12/05/2007

Step-by-step instruction

West Senior High class teaches dance moves to elementary students

By Carol South
Herald contributing writer

Students teaching students: 32 Intro to Dance students at Traverse City West Senior High School discovered that the best way to learn something is to teach it.

For two sessions last week, six groups of the students took their newfound swing, foxtrot and salsa skills on the road to teach upper elementary grades at Glenn Loomis and Willow Hill. In between the Tuesday morning and the Friday morning sessions, instructor Philip Leete had his students evaluate their lesson plans and modify them as needed.

When the high schoolers returned for the second and final visit, they were pleased at how much the fourth, fifth and sixth graders at Glenn Loomis and the sixth graders at Willow Hill remembered.

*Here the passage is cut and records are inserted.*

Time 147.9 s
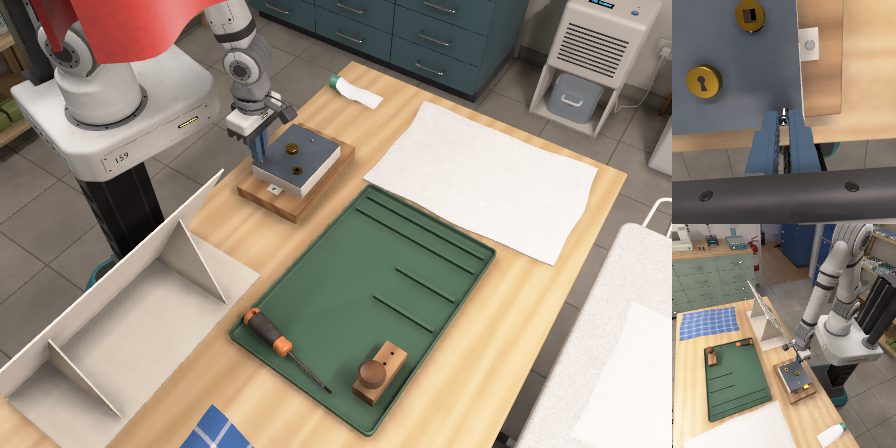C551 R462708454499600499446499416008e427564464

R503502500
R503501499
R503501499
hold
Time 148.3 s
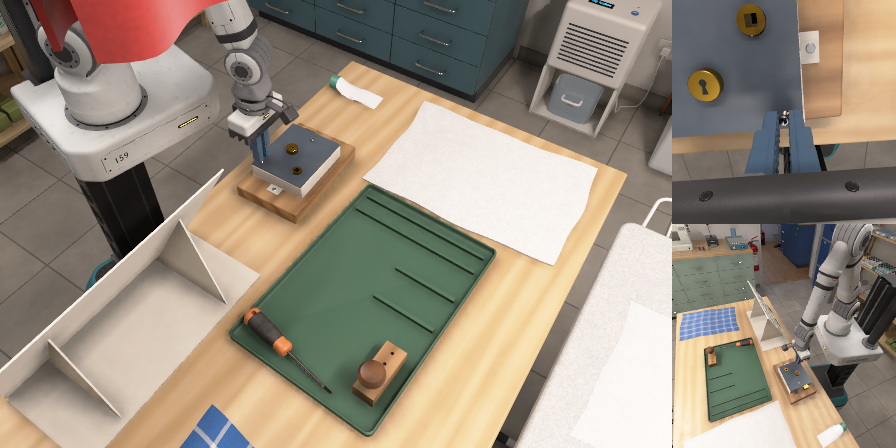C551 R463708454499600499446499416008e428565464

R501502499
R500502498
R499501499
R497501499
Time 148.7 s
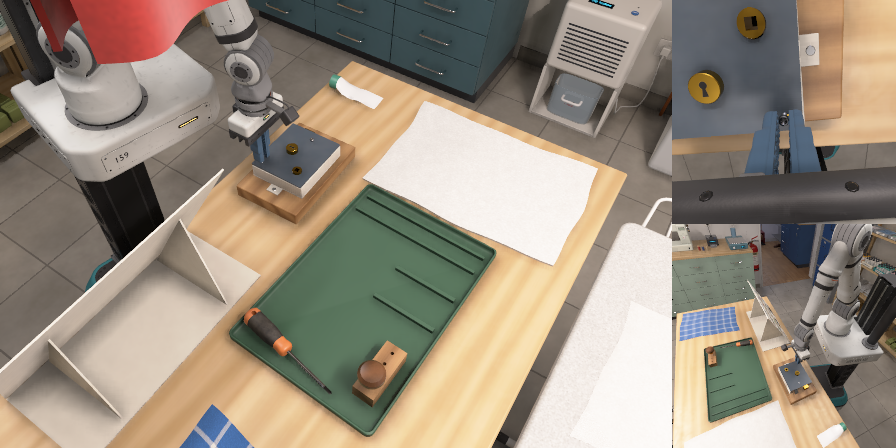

"It's been awesome, they got it down really easy,” said Kayla Fasel, a senior at West, adding of Leete: "He just wanted us to learn to teach; he kind of breaks [the steps] down for us in class and he wants to make sure we can do it, too.”

The seventh Intro to Dance group had a mission to perform for residents at Woodside Village Senior Apartments a Mexican-style dance number that they choreographed themselves.

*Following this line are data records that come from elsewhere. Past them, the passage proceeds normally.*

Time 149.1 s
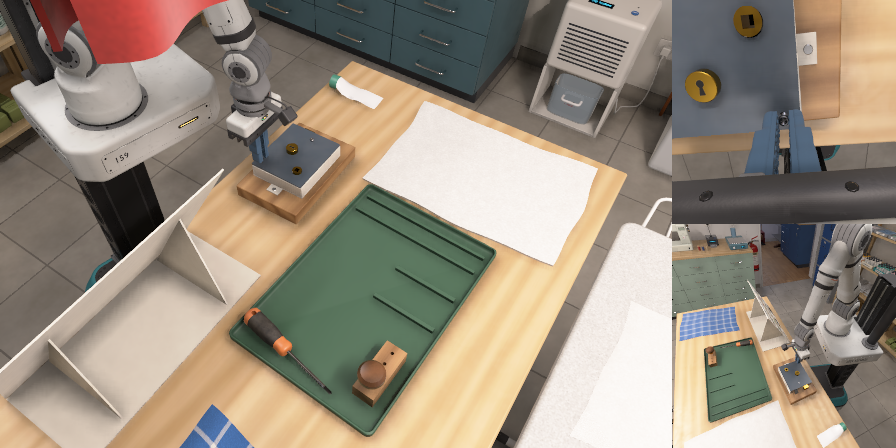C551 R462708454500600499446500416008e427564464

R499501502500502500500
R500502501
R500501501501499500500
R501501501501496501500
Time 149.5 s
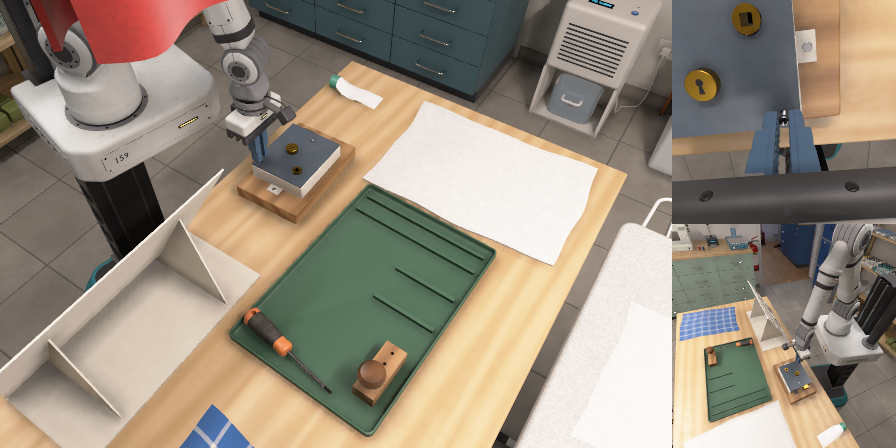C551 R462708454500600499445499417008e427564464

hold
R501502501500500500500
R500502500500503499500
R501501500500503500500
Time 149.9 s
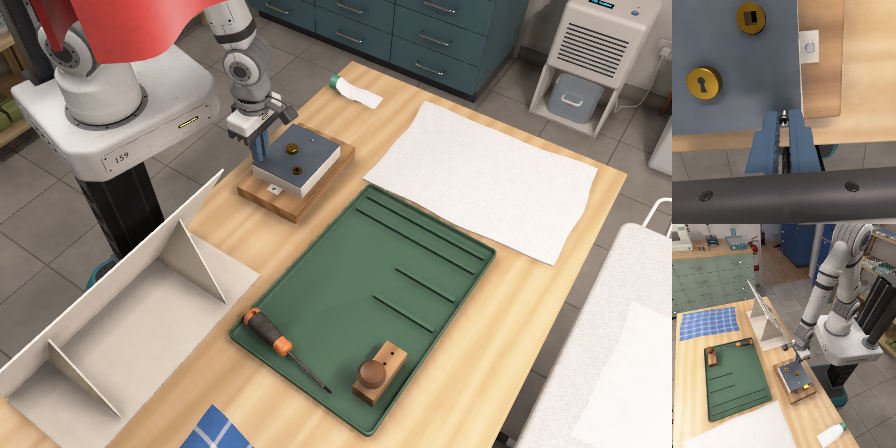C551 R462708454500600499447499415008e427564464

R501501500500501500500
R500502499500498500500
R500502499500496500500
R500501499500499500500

The elementary students appreciated the opportunity to master not only the basic moves, but also some of the flourishes.

"I liked how you did the square and behind the head and the sugar,” said Jasmine Bell, a fifth grade student who with her split fifth/sixth grade class learned to swing. "I tried to remember the moves, how you move your feet — it was kind of hard and kind of easy.”

Nathan Thompson, Bell's classmate, found he could do the steps better than he thought.

"I don't really have to look at my feet, I just look at what my arms are doing,” said the fifth grader.

Leete, a permanent substitute teacher at West High School, had been teaching his students various social dances all semester. He conceived of the road trip as a way to boost his students' skills and share their growing enthusiasm. Students picked their own music as well as determined how to teach their chosen dance style.

"The hardest thing was keeping them interested,” said Nicole Ravellette, also a senior at West who taught with Fasel.

Ravellette noted that her fourth grade students were not necessarily bored, "but they wanted new things.”

"It took us longer to learn,” she added of the her age group's learning curve for the dances.

After just one session in the elementary schools, Leete enthused about his other goal for the project: the life skills gained by his students as they learned to teach.

"It's a difficult skill, to teach,” he said. "It gave me the opportunity to talk about [being an] entrepreneur and making their own way; that if you like something and learn to teach it well, people will pay you money to teach it.”

The idea to tap high schoolers, who are already cool in elementary school kids' eyes, as teachers proved to be a win-win scenario where everyone learned from each other.

"The impact was impressive,” said Leete. "It's interesting in the power of being able to utilize the high schoolers.”

Thompson, for one, rated his high school mentors highly after the two sessions mastering swing steps.

"The teachers are strict and you have to do it perfect,” he noted of the adult instructors in his life. "So it's better to learn from high school kids.”

Some of the last dollars of the now-expired Every Step Counts grant provided busing for the endeavor, noted Patti Tibaldi, the grant coordinator who is also the athletic director at West. She wanted to support Leete's idea in order to bridge the enthusiasm she has seen for Dance Dance Revolution, which is available in all four secondary schools.

"[Dance] is another area that some students will respond to, not everyone likes team sports or getting on a bike,” she noted. "But dance is very social, I really do think it teaches them manners.”